Understanding Automated Web GUI Testing: An Empirical Study Across Exploration Strategies and State Abstractions

2026-06-15Software Engineering

Software Engineering
AI summary

The authors studied different methods for automatically testing web apps by clicking around the interface to find bugs and cover code. They looked at three main approaches—model-based, reinforcement learning (RL)-based, and large language model (LLM)-based—and how the way pages with similar functions are grouped (called state abstraction) affects testing success. Their results show no single method is best at everything; rather, each has strengths in various areas like code coverage or finding bugs. They also found that how detailed or simple the state abstraction is matters differently depending on the method used. Finally, they highlight that just covering a lot of code doesn't always mean more bugs are found, suggesting testing should consider multiple factors.

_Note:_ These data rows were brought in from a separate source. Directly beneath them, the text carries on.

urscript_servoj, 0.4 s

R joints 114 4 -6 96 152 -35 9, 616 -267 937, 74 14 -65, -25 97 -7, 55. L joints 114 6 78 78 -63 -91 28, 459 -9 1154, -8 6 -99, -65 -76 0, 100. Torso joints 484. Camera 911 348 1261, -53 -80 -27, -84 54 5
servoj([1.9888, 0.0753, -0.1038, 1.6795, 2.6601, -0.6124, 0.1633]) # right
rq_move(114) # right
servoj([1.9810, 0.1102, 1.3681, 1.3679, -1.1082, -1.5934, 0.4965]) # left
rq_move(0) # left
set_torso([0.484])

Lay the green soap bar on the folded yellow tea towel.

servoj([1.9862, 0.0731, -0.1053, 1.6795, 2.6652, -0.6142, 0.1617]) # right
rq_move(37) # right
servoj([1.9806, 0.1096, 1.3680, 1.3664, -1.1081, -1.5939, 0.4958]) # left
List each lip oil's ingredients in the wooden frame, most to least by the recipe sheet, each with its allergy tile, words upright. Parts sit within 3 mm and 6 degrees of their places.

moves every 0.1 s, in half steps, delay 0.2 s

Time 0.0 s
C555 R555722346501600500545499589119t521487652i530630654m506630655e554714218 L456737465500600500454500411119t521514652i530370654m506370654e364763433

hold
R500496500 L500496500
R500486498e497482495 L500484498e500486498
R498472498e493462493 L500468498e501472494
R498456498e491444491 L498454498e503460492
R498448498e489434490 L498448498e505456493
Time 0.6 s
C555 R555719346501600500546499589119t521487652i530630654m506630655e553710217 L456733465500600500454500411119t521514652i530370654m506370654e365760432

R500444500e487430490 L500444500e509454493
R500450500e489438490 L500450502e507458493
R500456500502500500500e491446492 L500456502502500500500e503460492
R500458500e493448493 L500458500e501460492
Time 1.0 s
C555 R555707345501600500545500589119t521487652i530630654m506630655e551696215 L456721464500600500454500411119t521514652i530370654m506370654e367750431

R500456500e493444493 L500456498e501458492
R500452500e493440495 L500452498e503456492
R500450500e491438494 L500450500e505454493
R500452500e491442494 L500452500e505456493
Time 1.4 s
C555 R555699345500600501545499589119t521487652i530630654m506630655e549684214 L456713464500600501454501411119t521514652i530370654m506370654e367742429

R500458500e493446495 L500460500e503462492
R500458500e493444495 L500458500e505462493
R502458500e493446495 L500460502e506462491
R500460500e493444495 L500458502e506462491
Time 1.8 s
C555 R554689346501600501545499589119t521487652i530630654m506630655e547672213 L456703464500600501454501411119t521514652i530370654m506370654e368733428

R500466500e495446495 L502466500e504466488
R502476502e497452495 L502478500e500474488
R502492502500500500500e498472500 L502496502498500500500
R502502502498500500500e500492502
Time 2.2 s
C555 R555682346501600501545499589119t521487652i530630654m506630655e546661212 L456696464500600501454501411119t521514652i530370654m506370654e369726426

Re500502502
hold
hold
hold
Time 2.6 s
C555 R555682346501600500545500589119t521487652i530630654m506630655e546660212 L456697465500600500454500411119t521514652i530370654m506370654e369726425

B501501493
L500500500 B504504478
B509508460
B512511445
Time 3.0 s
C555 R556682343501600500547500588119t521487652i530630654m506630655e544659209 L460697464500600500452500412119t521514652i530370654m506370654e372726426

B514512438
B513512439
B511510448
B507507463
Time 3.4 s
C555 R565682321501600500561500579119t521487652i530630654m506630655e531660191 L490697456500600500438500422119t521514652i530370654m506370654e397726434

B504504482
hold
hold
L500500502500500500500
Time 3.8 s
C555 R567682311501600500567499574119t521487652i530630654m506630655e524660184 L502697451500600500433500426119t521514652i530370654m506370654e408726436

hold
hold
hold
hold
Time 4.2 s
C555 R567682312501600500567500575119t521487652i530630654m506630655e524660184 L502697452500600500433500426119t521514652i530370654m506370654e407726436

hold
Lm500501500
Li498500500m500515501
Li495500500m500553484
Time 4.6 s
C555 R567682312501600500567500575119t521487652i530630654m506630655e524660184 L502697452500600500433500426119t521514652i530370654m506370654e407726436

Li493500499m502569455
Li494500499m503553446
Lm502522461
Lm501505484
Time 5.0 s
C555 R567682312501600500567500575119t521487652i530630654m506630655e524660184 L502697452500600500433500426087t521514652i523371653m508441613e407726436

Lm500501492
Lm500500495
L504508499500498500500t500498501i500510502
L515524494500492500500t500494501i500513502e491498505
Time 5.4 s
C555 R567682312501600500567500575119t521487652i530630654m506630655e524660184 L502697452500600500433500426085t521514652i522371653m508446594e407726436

Automated web GUI testingExploration strategiesModel-based testingReinforcement learningLarge language modelsState abstractionCode coverageFailure detectionHistory representation
Authors
Chenxu Liu, Wei Yang, Ying Zhang, Tao Xie
Abstract
Automated web GUI testing (AWGT) relies on exploration strategies that exercise web applications through GUI actions to maximize code coverage, spanning traditional model-based, reinforcement learning (RL)-based, and emerging large language model (LLM)-based approaches. State abstraction, which detects pages with the same functionality to avoid repeated testing, has long been recognized as critical to guiding exploration. However, how exploration strategies and state abstractions jointly affect testing effectiveness remains underexplored. We present an empirical study analyzing both factors from the perspectives of code coverage and failure revelation. We compare representative model-based, RL-based, and LLM-based approaches; investigate how six state abstractions influence model-based and RL-based approaches; examine LLM-based approaches under different history representations, which act as a form of state abstraction; and compare the failures exposed by different approaches. Our results show that no single strategy excels across all dimensions; instead, categories exhibit complementary strengths in code coverage, state coverage, and failure discovery. State abstraction is a key factor: strict, fine-grained abstractions favor model-based strategies, while compact ones better support RL-based strategies. History representation substantially affects LLM-based strategies, where concise, functionality-level context performs best. We also find that code coverage is weakly correlated with failure-revealing ability, underscoring the need for multi-dimensional evaluation. These findings offer practical guidance for selecting exploration strategies and designing effective state abstractions for AWGT.